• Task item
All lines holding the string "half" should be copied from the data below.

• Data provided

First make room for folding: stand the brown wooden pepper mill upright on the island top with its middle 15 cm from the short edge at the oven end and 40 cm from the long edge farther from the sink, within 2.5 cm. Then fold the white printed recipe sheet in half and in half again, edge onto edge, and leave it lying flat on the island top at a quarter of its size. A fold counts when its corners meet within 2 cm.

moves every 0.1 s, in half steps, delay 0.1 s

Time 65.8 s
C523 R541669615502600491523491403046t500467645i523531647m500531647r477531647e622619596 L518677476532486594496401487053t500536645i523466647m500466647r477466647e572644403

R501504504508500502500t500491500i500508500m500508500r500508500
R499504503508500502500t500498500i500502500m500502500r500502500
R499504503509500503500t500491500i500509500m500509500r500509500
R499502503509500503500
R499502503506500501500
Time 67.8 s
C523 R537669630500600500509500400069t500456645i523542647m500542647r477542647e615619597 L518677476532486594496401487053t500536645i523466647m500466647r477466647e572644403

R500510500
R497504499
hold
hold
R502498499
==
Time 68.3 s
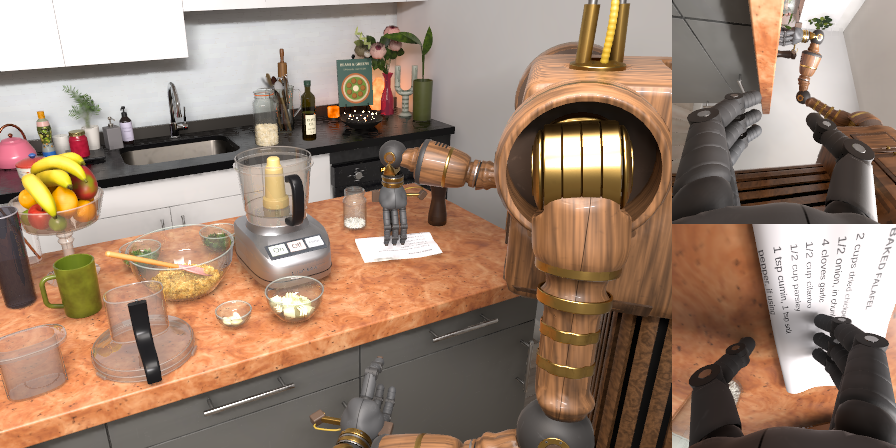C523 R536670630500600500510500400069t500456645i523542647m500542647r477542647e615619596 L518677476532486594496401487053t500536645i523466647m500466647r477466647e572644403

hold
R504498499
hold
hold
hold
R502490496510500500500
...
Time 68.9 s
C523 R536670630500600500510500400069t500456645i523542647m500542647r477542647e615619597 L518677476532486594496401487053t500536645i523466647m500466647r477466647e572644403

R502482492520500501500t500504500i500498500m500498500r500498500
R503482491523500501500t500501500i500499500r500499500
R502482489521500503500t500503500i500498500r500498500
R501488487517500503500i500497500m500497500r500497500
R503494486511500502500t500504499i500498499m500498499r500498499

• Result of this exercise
First make room for folding: stand the brown wooden pepper mill upright on the island top with its middle 15 cm from the short edge at the oven end and 40 cm from the long edge farther from the sink, within 2.5 cm. Then fold the white printed recipe sheet in half and in half again, edge onto edge, and leave it lying flat on the island top at a quarter of its size. A fold counts when its corners meet within 2 cm.
moves every 0.1 s, in half steps, delay 0.1 s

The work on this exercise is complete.